From 1969 to 1987, she was married to Jim Church, a pioneer in underwater photography. With him, she developed photography courses which were offered through the National Association of Scuba Diving Schools (NASDS), but due to NASDS attaching their own copyright to the course, the Churches never updated or continued to pursue this product. Cathy co-wrote and published four books on underwater photography and contributed articles to various magazines. For fifteen years, she was co-photo editor for Skin Diver Magazine. She has done photography for various clients, including Kodak, Nikon, the United States Virgin Islands and the Cayman Islands.

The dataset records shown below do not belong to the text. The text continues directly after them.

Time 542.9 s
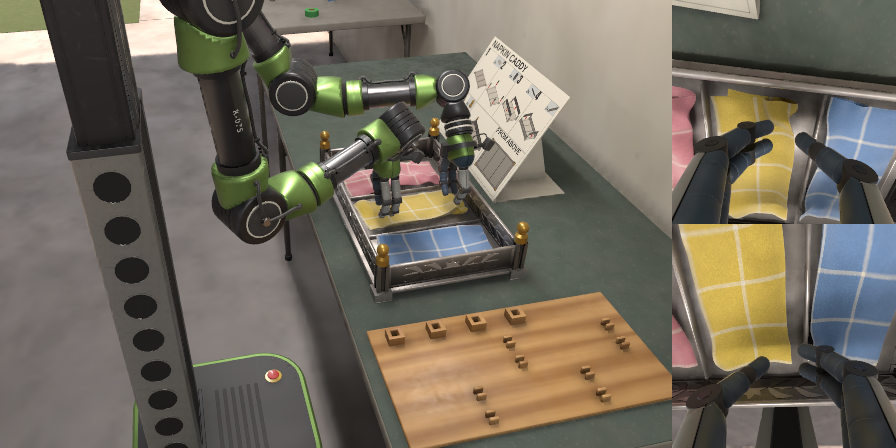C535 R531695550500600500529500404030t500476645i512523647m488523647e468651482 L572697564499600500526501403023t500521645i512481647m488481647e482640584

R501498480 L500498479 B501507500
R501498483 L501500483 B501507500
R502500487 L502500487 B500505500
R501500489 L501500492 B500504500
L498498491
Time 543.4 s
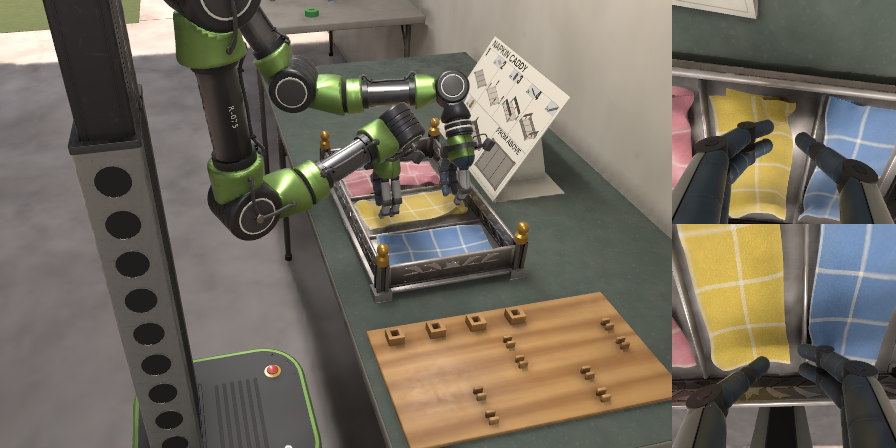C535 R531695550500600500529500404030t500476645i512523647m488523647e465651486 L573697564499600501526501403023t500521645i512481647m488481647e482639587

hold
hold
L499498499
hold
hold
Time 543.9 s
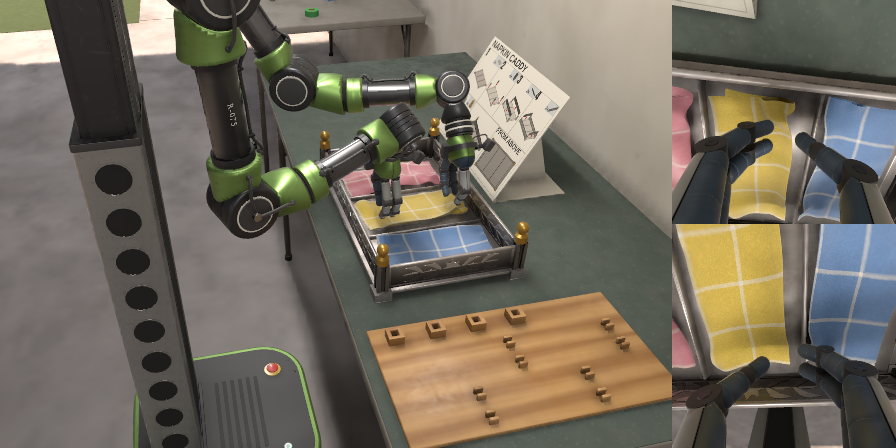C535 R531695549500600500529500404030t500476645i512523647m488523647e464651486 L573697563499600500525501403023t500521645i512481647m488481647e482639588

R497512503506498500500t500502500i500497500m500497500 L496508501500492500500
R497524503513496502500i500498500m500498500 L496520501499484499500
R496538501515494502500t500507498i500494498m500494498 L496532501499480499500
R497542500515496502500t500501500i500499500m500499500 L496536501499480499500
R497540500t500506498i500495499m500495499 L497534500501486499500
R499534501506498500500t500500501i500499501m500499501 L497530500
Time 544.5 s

Church received a NOGI Award from the Academy of Underwater Arts and Science in 1985 and was the President of this esteemed organization two times. She was also awarded the Diving Equipment & Marketing Association's DEMA Reaching Out Award in 2000. She was named to the Women Divers Hall of Fame in 2000 and to the International Scuba Diving Hall of Fame in 2008.

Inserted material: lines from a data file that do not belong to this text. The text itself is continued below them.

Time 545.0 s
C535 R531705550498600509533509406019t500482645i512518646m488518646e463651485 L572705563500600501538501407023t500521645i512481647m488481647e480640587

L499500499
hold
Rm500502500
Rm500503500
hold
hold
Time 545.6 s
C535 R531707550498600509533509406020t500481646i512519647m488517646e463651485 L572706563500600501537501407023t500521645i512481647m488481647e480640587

She started teaching underwater summer courses at Spanish Bay Reef Resort in Grand Cayman in 1972, and continued teaching summer classes for seven more years. She then devoted her full time to teaching at her photo centre "Cathy Church's Photo Centre" in Grand Cayman where she is still actively taking pictures and teaching underwater Photography. She has also been awarded several other accolades including Diver of the Year in 2010 and later Pioneer of the Sea in 2019 from Beneath The Sea.